Thanks to endless regulations surrounding crash safety and emissions, the modern car is increasingly homogenous. Pedestrian safety regulations mean that a high hood and a flat front end are a must, while environmental requirements dictate a “reverse-teardrop” shape and a big, turbocharged engine to deal with the weight of the other passive safety features, not to mention all of the creature comforts and electronic active safety gadgets that are considered mandatory by many consumers.
Unless you’re Citroen. Then you create the Cactus.
What more would you expect from the company that brought you the DS, the SM, the XM and of course, the 2CV? It looks like a supervillain-designed lunar rover from the outside and a cross between Enterprise spaceship and the iconic 2CV from the inside.

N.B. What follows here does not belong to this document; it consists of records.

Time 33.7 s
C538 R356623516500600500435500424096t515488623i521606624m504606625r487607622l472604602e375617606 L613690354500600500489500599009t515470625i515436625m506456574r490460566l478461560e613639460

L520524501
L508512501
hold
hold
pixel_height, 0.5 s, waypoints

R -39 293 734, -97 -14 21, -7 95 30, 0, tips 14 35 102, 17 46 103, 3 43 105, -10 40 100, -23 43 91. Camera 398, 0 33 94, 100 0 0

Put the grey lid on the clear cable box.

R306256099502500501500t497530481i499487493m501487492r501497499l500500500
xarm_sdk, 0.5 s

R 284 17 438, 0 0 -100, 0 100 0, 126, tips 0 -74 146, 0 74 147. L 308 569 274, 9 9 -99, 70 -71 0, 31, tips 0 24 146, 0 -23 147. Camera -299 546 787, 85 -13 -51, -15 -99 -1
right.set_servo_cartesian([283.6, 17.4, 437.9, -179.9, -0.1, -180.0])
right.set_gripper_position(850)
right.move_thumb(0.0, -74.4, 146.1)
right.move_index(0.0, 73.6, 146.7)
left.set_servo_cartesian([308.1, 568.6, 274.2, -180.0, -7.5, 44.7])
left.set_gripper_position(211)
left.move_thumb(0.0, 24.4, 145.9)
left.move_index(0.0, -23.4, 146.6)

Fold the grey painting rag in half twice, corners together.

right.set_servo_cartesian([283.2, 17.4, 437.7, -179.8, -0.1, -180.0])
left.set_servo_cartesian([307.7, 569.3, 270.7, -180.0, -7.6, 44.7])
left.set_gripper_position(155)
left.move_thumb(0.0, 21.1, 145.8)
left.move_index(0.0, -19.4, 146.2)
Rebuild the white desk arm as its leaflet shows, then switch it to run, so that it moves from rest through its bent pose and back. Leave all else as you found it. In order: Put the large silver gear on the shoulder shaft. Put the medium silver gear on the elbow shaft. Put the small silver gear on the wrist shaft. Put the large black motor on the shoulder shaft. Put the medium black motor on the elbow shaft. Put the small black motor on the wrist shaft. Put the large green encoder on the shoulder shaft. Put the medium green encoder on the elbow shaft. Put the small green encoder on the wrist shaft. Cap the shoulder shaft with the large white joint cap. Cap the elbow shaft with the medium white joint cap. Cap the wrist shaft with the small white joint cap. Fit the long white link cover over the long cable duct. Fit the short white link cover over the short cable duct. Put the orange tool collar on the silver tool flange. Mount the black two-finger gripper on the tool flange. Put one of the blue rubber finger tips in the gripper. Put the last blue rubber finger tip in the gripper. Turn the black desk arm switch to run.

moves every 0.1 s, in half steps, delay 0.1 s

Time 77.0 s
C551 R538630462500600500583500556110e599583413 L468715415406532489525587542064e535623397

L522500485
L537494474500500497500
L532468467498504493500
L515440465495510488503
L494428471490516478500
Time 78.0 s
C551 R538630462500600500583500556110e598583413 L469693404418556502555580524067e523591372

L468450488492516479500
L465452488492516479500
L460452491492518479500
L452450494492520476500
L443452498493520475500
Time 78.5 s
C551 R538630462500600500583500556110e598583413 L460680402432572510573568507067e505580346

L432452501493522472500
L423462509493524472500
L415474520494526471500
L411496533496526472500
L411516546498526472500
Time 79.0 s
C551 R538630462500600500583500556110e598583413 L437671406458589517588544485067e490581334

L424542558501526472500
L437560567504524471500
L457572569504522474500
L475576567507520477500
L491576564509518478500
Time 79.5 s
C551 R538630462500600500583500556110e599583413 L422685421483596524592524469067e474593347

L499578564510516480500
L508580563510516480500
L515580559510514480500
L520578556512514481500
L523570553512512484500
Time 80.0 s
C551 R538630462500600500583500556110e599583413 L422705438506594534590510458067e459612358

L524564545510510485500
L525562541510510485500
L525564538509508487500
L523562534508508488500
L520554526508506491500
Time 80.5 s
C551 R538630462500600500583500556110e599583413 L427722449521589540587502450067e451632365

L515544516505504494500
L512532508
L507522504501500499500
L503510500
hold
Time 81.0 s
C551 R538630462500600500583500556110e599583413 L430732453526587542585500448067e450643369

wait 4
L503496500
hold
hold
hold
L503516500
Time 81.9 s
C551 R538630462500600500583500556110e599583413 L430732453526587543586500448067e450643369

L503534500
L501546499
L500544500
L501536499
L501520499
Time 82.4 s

It would almost be sinister looking if not for the Airbump panels, which gave the car its name. They’re basically the vehicular equivalent of bubble wrap. The soft plastic with air underneath protects the bodywork from parking-lot dings, which is brilliant. They are a bit like the spikes on a Cactus, designed to protect the rest of the exterior in the same way that the prickly stuff protects the fruit of the plant from being eaten by predators.
And the interior isn’t too shabby, either. Citroën dispensed with traditional instrument panel and controls on the dashboard and center panel. They have been replaced by a display in front of the driver and touchscreen in the middle. The main display replaces the instrument panel with digital graphics straight out of a 1980s sci-fi flick. It probably looks exactly like something 1980s designers would use, if they could. It looks kind of like 1988 Oldsmobile without the technology constraints.
The touchscreen in the middle is far more conventional affair. It’s basically the same one you can also find in a Peugeot 308 and many other PSA models. It’s quite good, with nice graphics and fairly quick reactions, but I don’t really like the fact that it replaces almost everything else that normal car places on the central panel. Like HVAC controls or basic radio controls. And there is no way to split the screen for several functions. If you’re in radio menu and suddenly want to change the temperature or direction of the ventilation, you have to go to the HVAC main screen, do the changes, return to the main Media screen, and go back through everything. Not exactly convenient, let me tell you.